Gegen dieses Versäumnisurteil legte der Beschuldigte Einspruch ein. Die Staatsanwaltschaft hat keine Berufung eingelegt. Nach dem Einspruch, reduzierte der Appellationshof die Gefängnisstrafe auf 65 Monate, erhöhte die Einzugsstrafe jedoch auf 442.283,00 €.

Der Kassationshof urteilte, dass diese Erhöhung rechtens war.

Er bestätigte, dass, insofern die Staatsanwaltschaft keine Berufung gegen das Versäumnisurteil eingelegt hatte, die Strafe gegenüber dem Beschuldigten, der Einspruch eingelegt hat und danach gegen das Einspruchsurteil Berufung einlegte, nicht verschlimmert werden kann, auch wenn die Staatsanwaltschaft ebenfalls gegen dieses Einspruchsurteil Berufung eingelegt hat.

Der Kassationshof entschied jedoch, dass, um die Schwere der Strafe zu beurteilen, man zunächst die Gefängnisstrafen vergleichen muss und, wenn die Gefängnisstrafe milder ist, ist das Urteil automatisch milder, egal was mit den anderen Strafen geschieht (Kass., 19/02/2020, P. 19.1247.f).

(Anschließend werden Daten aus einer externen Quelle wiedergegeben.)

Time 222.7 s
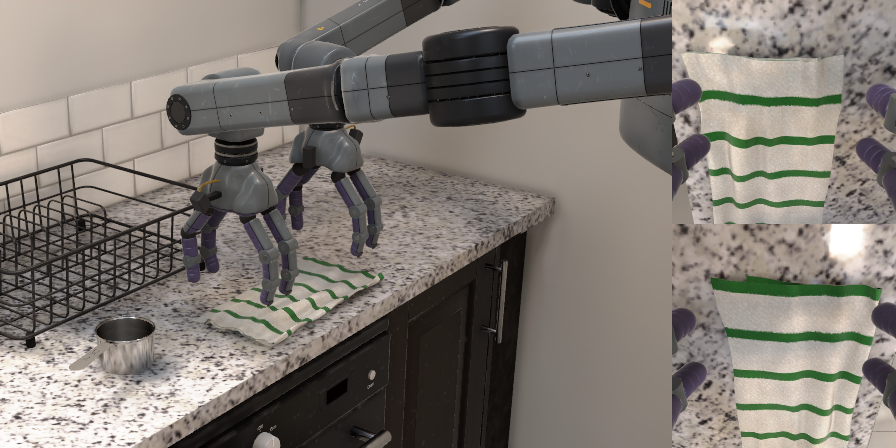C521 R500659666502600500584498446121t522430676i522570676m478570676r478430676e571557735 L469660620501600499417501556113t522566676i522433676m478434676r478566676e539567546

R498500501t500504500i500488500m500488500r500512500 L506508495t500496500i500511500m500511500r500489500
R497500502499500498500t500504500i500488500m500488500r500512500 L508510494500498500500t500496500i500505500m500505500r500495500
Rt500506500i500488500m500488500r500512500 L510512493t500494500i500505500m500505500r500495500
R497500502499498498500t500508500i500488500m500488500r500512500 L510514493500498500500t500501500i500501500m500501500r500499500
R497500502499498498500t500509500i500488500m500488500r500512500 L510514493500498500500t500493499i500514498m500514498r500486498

Ein Haftbefehl ist illegal, wenn der Untersuchungsrichter den Beschuldigten im Rahmen einer falschen Qualifizierung der Fakten vernimmt.

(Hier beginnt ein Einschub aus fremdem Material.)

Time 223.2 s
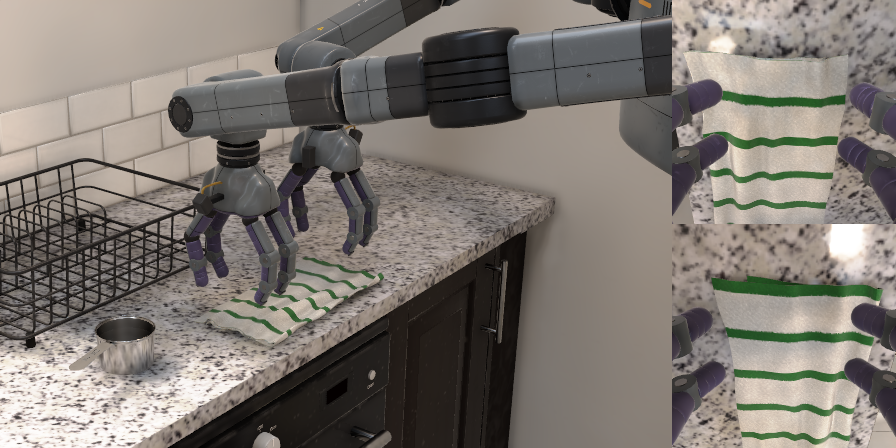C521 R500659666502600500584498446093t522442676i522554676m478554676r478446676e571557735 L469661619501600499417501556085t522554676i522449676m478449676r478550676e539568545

In der Regel muss ein Beschuldigter, bevor ein Haftbefehl durch den Untersuchungsrichter erlassen wird, bezüglich der Taten, die die Grundlage der Beschuldigungen sind und die zum Erlassen eines Haftbefehls führen können, in seinen Bemerkungen angehört werden.

Diese Befragung stellt ein Attribut der Verteidigungsrechte und der individuellen Freiheit eines Jeden dar. Sie dient dazu, dass der Beschuldigte den Untersuchungsrichter seine Bemerkungen bezüglich der Beschuldigung, die gegen ihm vorgebracht wird, unterbreiten kann.

Daher darf der Untersuchungsrichter nicht die Qualifizierung der Taten, die dem Beschuldigten vorgeworfen werden, ändern, ohne ihn erneut zu vernehmen.

In einer Angelegenheit, die unlängst beurteilt wurde, hatte ein Untersuchungsrichter einen Beschuldigten wegen unterlassener Hilfeleistung vernommen und dann Haftbefehl erlassen. Im Nachhinein wurde die Qualifizierung auf dem Haftbefehl in Todschlag geändert. Der Beschuldigte ist bezüglich der Qualifizierung des Todschlags nicht vernommen worden.

Der Kassationshof kassierte die Entscheidung der Anklagekammer, die diesen Haftbefehl für rechtmäßig erklärte (Kass., 4/03/2020, P. 20.0225.f).